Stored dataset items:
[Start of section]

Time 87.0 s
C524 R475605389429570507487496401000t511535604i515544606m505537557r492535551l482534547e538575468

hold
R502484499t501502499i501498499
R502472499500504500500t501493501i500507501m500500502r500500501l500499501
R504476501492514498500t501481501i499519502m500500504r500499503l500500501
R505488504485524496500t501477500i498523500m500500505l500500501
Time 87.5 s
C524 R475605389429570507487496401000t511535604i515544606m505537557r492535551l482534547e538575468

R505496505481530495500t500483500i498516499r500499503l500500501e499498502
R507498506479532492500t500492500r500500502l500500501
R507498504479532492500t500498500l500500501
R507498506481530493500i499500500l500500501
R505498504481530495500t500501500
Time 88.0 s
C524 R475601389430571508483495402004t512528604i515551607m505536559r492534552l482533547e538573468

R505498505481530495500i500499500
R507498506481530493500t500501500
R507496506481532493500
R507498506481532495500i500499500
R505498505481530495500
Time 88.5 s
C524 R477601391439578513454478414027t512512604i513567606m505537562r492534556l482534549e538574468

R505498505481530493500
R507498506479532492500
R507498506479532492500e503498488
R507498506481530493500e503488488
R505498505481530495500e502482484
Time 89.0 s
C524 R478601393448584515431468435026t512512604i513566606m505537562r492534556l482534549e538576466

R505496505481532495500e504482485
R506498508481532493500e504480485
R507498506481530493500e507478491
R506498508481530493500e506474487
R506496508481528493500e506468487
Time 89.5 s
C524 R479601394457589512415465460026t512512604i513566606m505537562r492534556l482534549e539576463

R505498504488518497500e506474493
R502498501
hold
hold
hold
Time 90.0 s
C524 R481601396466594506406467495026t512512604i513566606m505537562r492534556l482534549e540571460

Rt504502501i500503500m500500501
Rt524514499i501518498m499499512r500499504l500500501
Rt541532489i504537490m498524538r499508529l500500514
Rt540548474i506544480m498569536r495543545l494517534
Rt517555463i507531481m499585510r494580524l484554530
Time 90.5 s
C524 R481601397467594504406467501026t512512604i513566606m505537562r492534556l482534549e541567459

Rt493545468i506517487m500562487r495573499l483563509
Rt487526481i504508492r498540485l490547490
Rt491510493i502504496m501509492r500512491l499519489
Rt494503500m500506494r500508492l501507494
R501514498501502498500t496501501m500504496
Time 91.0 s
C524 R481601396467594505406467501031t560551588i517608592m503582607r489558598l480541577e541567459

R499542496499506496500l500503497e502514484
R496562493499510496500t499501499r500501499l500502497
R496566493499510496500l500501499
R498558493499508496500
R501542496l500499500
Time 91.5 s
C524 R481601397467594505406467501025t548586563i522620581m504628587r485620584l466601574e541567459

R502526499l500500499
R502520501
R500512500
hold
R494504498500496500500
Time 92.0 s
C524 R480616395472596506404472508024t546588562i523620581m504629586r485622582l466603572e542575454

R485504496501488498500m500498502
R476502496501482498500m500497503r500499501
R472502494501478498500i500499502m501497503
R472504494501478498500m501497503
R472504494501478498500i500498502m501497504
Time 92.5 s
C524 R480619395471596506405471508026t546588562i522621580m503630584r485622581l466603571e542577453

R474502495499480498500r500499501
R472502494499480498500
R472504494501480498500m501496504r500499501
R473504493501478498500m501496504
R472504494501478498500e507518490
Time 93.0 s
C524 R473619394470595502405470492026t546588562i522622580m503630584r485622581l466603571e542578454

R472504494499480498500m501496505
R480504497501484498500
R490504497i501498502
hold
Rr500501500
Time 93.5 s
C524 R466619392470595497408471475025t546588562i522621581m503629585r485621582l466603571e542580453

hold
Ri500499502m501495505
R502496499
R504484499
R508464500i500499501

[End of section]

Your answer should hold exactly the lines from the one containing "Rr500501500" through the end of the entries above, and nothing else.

Rr500501500
Time 93.5 s
C524 R466619392470595497408471475025t546588562i522621581m503629585r485621582l466603571e542580453

hold
Ri500499502m501495505
R502496499
R504484499
R508464500i500499501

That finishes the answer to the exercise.